To be effective around textured regions, a low-pass filter can be performed on the same MST by defining the distance between two neighboring pixels (on MST) to be a constant value (e.g., “1”). In this case, the behavior of the resulting filter will be similar to the Gaussian filter around textured regions. Meanwhile, it still preserves the dominant color edges because MST has already automatically dragged away two dissimilar pixels that are close to each other in the spatial domain but indeed belong to two homogeneous regions. This filter is referred to as the local tree filter in this paper. It performs aggregation in two sequential steps. Let I denote the input image and \(I^{A\uparrow }\) and \(I^{A}\) denote the aggregated values after the first and second steps, respectively. \(I^{A\uparrow }\) is computed via recursive aggregation from the leaf nodes to the root node on the original image I while \(I^{A}\) is aggregated from the root node to the leaf nodes on \(I^{A\uparrow }\):

$$\begin{aligned} I^{A\uparrow }(v)= & {} I(v) + \sum _{P(v_c) = v}exp(-\frac{0.5}{\sigma ^2})\cdot I^{A\uparrow }(v_c), \end{aligned}$$
(24)
$$\begin{aligned} I^{A}(v)= & {} (1-exp(-\frac{1}{\sigma ^2})) \cdot I^{A\uparrow }(v) \nonumber \\&+ exp(-\frac{0.5}{\sigma ^2})\cdot I^A(P(v)), \end{aligned}$$
(25)

where \(\sigma =2.3\) is a constant used to control the filter kernel size and P(v) is the parent of a node v. If node v is a leaf node (that has no child), then \(I^{A\uparrow }(v)\) = I(v). \(I^A(v)\) = \(I^{A\uparrow }(v)\) if v is the root node.

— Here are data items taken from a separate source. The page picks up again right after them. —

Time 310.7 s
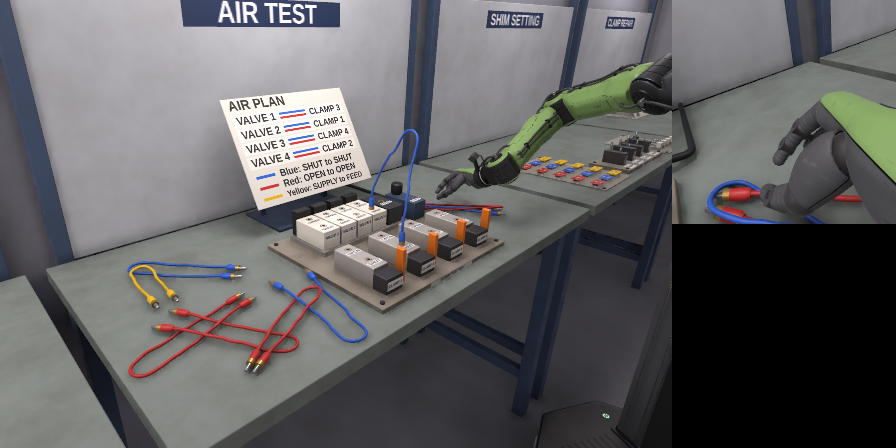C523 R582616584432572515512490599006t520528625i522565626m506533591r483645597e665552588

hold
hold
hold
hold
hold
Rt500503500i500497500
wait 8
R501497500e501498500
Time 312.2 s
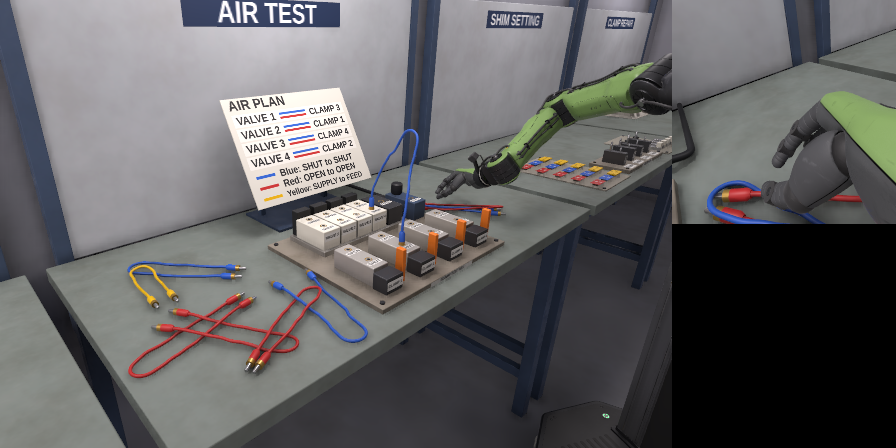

The disparity map obtained from the local tree filter is presented in Fig. 3g. Note that the noise in Fig. 3e, f is removed from (g).

As a local filter, its performance is low around large textureless regions (when the filter kernel is small) as can be seen in Fig. 4d. The nonlocal tree filter on the other hand is robust to the lack of textures as can be seen in Fig. 4c. We thus synergistically combine the matching cost obtained from the local and nonlocal tree filters with a simple summation operation:

$$\begin{aligned} C(p)=C_{local}(p)+C_{nonlocal}(p), \end{aligned}$$
(26)

where \(C_{local}(p)\) and \(C_{nonlocal}(p)\) are the matching costs computed from Eq. (23) with \(\mathcal {F}\) being the local tree filter and nonlocal tree filter, respectively.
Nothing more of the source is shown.